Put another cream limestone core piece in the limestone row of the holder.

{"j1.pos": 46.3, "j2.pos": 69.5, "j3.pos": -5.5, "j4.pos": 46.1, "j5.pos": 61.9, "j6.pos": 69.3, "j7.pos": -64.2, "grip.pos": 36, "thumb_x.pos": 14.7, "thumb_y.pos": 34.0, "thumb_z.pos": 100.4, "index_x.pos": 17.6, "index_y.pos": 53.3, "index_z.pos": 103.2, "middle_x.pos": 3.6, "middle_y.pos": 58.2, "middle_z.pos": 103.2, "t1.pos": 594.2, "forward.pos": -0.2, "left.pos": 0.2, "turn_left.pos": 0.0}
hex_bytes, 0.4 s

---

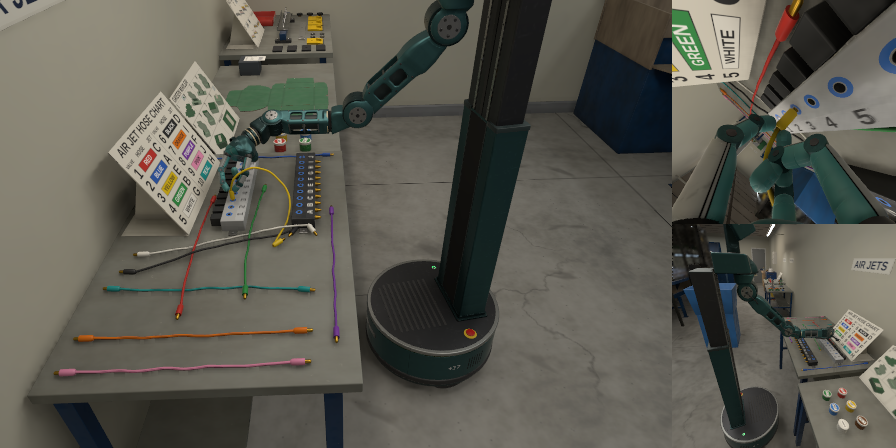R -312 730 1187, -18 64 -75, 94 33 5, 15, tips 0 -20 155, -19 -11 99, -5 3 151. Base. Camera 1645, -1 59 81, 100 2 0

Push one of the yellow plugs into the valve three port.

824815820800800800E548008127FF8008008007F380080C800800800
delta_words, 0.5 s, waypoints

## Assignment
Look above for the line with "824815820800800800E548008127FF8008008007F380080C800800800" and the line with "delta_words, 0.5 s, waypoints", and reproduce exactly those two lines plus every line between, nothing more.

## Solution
824815820800800800E548008127FF8008008007F380080C800800800
delta_words, 0.5 s, waypoints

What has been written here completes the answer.